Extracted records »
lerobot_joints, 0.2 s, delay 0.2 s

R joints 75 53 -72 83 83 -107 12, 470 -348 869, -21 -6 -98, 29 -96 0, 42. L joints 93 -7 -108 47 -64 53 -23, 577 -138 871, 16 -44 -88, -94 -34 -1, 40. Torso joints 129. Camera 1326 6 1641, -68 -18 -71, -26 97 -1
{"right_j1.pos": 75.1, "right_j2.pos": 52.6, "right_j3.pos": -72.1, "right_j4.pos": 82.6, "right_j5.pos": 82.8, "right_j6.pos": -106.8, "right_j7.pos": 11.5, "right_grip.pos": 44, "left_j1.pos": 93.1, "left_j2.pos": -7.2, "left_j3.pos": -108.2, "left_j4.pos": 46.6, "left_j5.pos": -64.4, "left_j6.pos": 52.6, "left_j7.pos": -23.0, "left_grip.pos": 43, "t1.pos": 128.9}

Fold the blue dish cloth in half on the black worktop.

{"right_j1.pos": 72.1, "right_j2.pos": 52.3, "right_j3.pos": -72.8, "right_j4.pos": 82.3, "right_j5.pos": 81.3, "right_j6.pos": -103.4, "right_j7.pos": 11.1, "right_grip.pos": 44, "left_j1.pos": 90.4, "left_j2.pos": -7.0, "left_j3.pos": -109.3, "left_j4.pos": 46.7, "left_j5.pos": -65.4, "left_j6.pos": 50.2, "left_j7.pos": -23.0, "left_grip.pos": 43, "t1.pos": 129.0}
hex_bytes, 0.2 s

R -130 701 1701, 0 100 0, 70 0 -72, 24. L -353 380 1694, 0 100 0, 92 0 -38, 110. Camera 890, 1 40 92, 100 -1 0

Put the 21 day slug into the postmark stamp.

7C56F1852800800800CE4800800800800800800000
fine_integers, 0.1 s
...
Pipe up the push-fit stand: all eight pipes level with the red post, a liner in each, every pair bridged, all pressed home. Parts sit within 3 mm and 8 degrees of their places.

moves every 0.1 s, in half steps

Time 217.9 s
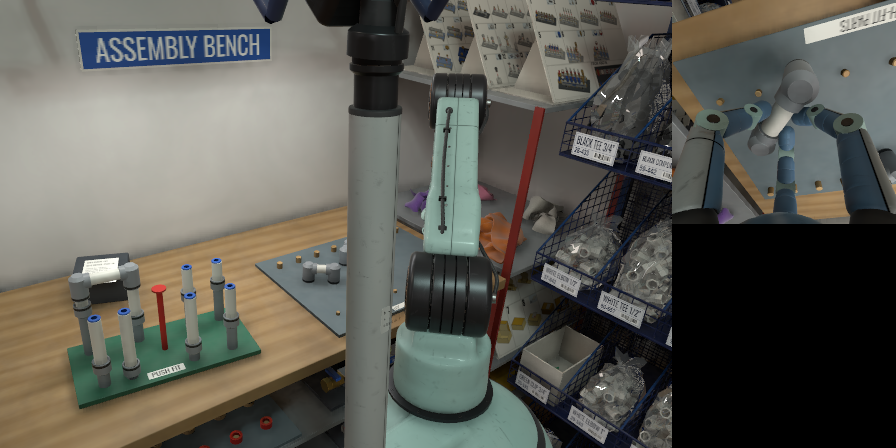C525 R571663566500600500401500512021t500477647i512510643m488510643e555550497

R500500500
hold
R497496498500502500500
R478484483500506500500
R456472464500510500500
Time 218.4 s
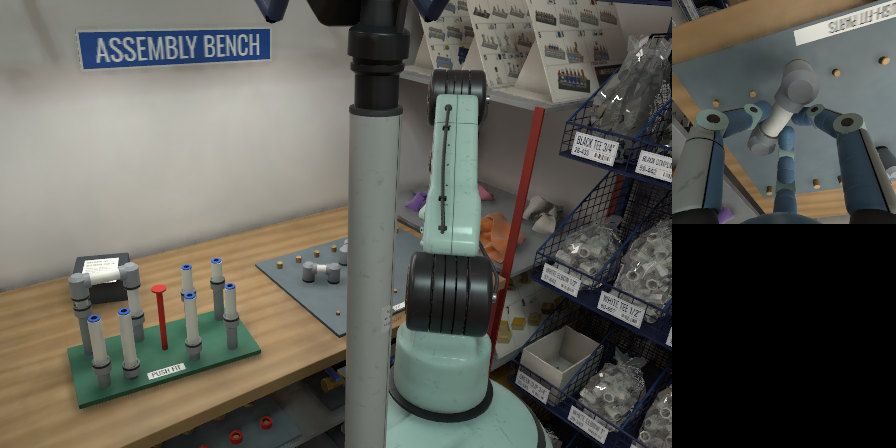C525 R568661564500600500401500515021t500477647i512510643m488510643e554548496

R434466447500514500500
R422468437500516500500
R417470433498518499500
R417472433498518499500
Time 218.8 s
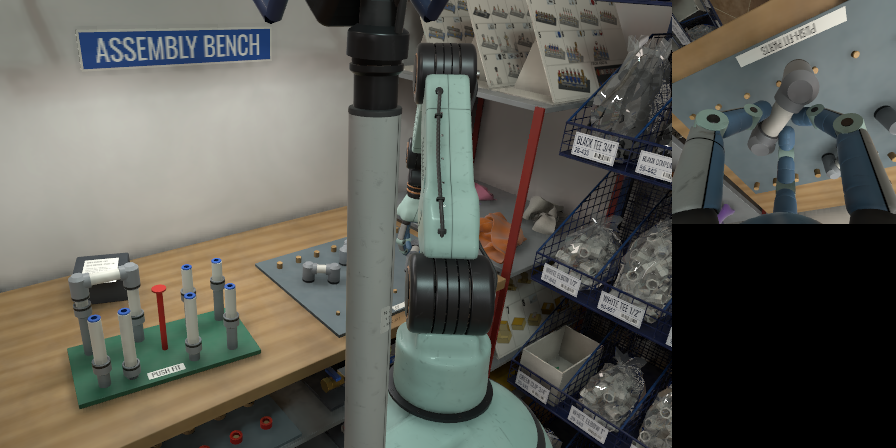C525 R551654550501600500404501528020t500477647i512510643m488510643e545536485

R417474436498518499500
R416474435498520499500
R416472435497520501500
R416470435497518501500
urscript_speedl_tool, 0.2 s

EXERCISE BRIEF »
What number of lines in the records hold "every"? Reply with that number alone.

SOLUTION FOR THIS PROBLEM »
2